A minimalist C library would generally have these properties.

(1) Small number of functions, perhaps even as little as one.

This one’s pretty obvious. More functions means more surface area in the interface. Since these functions typically interact, the relationship between complexity and number of functions will be superlinear.

(2) No dynamic memory allocations.

The library mustn’t call malloc() internally. It’s up to the caller to allocate memory for the library. What’s nice about this is that it’s completely up to the application exactly how memory is allocated. Maybe it’s using a custom allocator, or it’s not linked against the standard library.

A common approach is for the application to provide allocation functions to the library — e.g. function pointers at run time, or define functions with specific, expected names. The library would call these instead of malloc() and free(). While that’s perfectly reasonable, it’s not really minimalist, so I’m not including this technique.

Instead a minimalist API is designed such that it’s natural for the application to make the allocations itself. Perhaps the library only needs a single, fixed allocation for all its operations. Or maybe the application specifies its requirements and the library communicates how much memory is needed to meet those requirements. I’ll give specific examples shortly.

One nice result of this property is that it eliminates one of the common failure conditions: the out of memory error. If the library doesn’t allocate memory, then it can’t run out of it!

Another convenient, minor outcome is the lack of casts from void * to the appropriate type (e.g. on the return from malloc()). These casts are implicit in C but must be made explicit in C++. Often, completely by accident, my minimalist C libraries can be compiled as C++ without any changes. This is only a minor benefit since these casts could be made explicit in C, too, if C++ compatibility was desired. It’s just ugly.

(3) No input or output.

In simple terms, the library mustn’t use functions from stdio.h — with the exception of the sprintf() family. Like with memory allocation, it leaves input and output to the application, letting it decide exactly how, where, and when information comes and goes.

Like with memory allocation, maybe the application prefers not to use the C standard library’s buffered IO. Perhaps the application is using cooperative or green threads, and it would be bad for the library to block internally on IO.

Also like avoiding memory allocation, a library that doesn’t perform IO can’t have IO errors. Combined, this means it’s quite possible that a minimalist library may have no error cases at all. Eliminating those error handling paths makes the library a lot simpler. The one major error condition left that’s difficult to eliminate are those pesky integer overflow checks.

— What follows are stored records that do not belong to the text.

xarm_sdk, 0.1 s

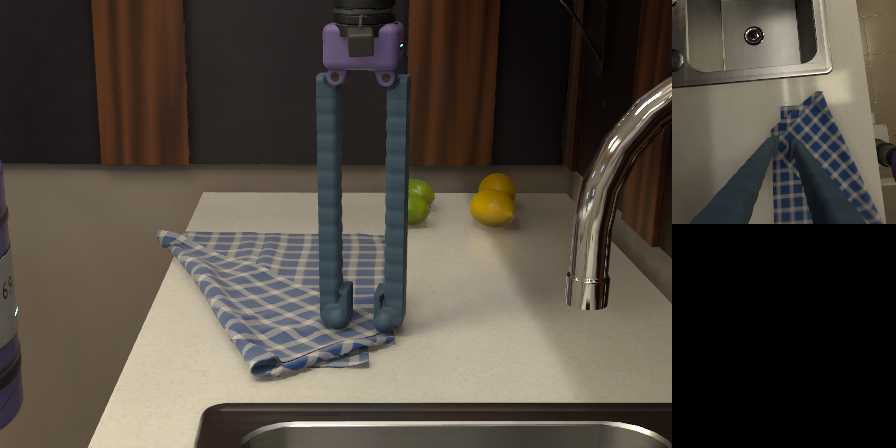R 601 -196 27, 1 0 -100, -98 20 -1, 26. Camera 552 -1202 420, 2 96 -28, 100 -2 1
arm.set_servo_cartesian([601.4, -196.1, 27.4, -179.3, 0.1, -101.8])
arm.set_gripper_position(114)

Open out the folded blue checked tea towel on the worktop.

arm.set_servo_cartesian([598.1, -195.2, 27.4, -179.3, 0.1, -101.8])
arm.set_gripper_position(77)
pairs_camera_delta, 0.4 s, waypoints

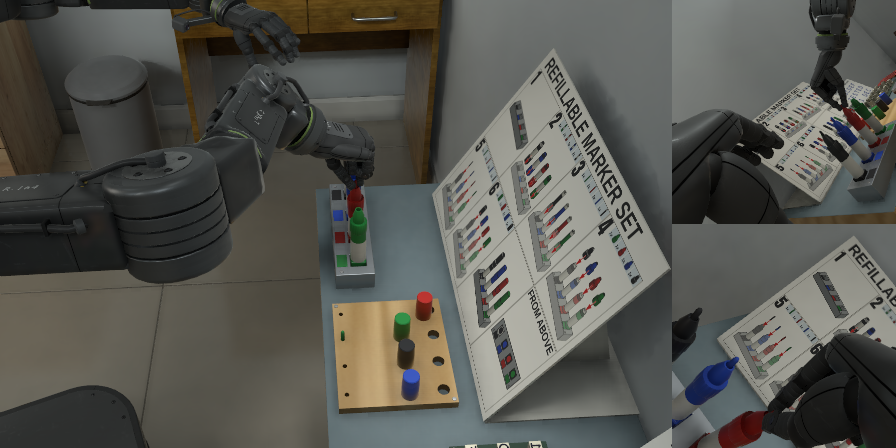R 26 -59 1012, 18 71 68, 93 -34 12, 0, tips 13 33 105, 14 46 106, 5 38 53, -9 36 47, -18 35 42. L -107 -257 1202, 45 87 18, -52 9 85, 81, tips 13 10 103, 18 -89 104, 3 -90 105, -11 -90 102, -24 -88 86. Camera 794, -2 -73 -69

Communicating IO preferences to libraries can be a real problem with C, since the standard library lacks generic input and output. Putting FILE * pointers directly into an API mingles it with the C standard library in potentially bad ways. Passing file names as strings is an option, but this limits IO to files — versus, say, sockets. On POSIX systems, at least it could talk about IO in terms of file descriptors, but even that’s not entirely flexible — e.g. output to a memory buffer, or anything not sufficiently file-like.

Again, a common way to deal with this is for the application to provide IO function pointers to the library. But a minimalist library’s API would be designed such that not even this is needed, instead operating strictly on buffers. I’ll also have a couple examples of this shortly.

With IO and memory allocation out of the picture, another frequent, accidental result is no dependency on the C standard library. The only significant functionality left in the standard library are the mathematical functions (math.h), float parsing, and a few of the string functions (string.h), like memset() and memmove(). These are valuable since they’re handled specially by the compiler.

(4) Define at most one structure, and perhaps even none.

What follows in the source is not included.